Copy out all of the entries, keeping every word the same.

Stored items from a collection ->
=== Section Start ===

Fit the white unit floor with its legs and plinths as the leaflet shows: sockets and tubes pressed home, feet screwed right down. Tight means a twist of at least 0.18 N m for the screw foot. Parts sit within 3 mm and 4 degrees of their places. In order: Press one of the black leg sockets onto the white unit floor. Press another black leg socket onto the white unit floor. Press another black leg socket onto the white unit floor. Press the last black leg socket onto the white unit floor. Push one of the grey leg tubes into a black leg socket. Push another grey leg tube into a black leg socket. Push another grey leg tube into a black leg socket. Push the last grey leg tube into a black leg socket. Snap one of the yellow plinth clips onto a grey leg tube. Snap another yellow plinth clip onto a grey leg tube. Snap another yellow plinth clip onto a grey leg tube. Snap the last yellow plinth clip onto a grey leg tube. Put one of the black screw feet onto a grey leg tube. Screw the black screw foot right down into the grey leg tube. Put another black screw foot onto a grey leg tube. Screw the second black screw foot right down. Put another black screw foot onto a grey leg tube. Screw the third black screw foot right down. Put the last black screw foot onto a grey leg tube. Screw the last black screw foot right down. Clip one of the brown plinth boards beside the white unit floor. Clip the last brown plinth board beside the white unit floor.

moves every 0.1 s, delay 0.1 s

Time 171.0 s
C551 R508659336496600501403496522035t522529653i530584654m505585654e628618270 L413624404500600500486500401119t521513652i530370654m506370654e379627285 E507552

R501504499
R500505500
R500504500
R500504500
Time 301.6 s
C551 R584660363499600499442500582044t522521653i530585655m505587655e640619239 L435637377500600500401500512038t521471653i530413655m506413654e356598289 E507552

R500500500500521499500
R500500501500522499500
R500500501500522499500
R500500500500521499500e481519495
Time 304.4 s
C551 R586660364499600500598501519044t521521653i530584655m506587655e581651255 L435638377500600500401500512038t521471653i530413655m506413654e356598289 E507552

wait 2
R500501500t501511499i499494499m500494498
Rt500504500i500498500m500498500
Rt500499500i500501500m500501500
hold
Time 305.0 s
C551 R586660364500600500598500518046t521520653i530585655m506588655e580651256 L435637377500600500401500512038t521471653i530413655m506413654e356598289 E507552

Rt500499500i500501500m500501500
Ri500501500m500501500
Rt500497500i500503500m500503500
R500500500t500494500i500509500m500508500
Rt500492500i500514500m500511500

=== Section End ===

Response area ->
Fit the white unit floor with its legs and plinths as the leaflet shows: sockets and tubes pressed home, feet screwed right down. Tight means a twist of at least 0.18 N m for the screw foot. Parts sit within 3 mm and 4 degrees of their places. In order: Press one of the black leg sockets onto the white unit floor. Press another black leg socket onto the white unit floor. Press another black leg socket onto the white unit floor. Press the last black leg socket onto the white unit floor. Push one of the grey leg tubes into a black leg socket. Push another grey leg tube into a black leg socket. Push another grey leg tube into a black leg socket. Push the last grey leg tube into a black leg socket. Snap one of the yellow plinth clips onto a grey leg tube. Snap another yellow plinth clip onto a grey leg tube. Snap another yellow plinth clip onto a grey leg tube. Snap the last yellow plinth clip onto a grey leg tube. Put one of the black screw feet onto a grey leg tube. Screw the black screw foot right down into the grey leg tube. Put another black screw foot onto a grey leg tube. Screw the second black screw foot right down. Put another black screw foot onto a grey leg tube. Screw the third black screw foot right down. Put the last black screw foot onto a grey leg tube. Screw the last black screw foot right down. Clip one of the brown plinth boards beside the white unit floor. Clip the last brown plinth board beside the white unit floor.

moves every 0.1 s, delay 0.1 s

Time 171.0 s
C551 R508659336496600501403496522035t522529653i530584654m505585654e628618270 L413624404500600500486500401119t521513652i530370654m506370654e379627285 E507552

R501504499
R500505500
R500504500
R500504500
Time 301.6 s
C551 R584660363499600499442500582044t522521653i530585655m505587655e640619239 L435637377500600500401500512038t521471653i530413655m506413654e356598289 E507552

R500500500500521499500
R500500501500522499500
R500500501500522499500
R500500500500521499500e481519495
Time 304.4 s
C551 R586660364499600500598501519044t521521653i530584655m506587655e581651255 L435638377500600500401500512038t521471653i530413655m506413654e356598289 E507552

wait 2
R500501500t501511499i499494499m500494498
Rt500504500i500498500m500498500
Rt500499500i500501500m500501500
hold
Time 305.0 s
C551 R586660364500600500598500518046t521520653i530585655m506588655e580651256 L435637377500600500401500512038t521471653i530413655m506413654e356598289 E507552

Rt500499500i500501500m500501500
Ri500501500m500501500
Rt500497500i500503500m500503500
R500500500t500494500i500509500m500508500
Rt500492500i500514500m500511500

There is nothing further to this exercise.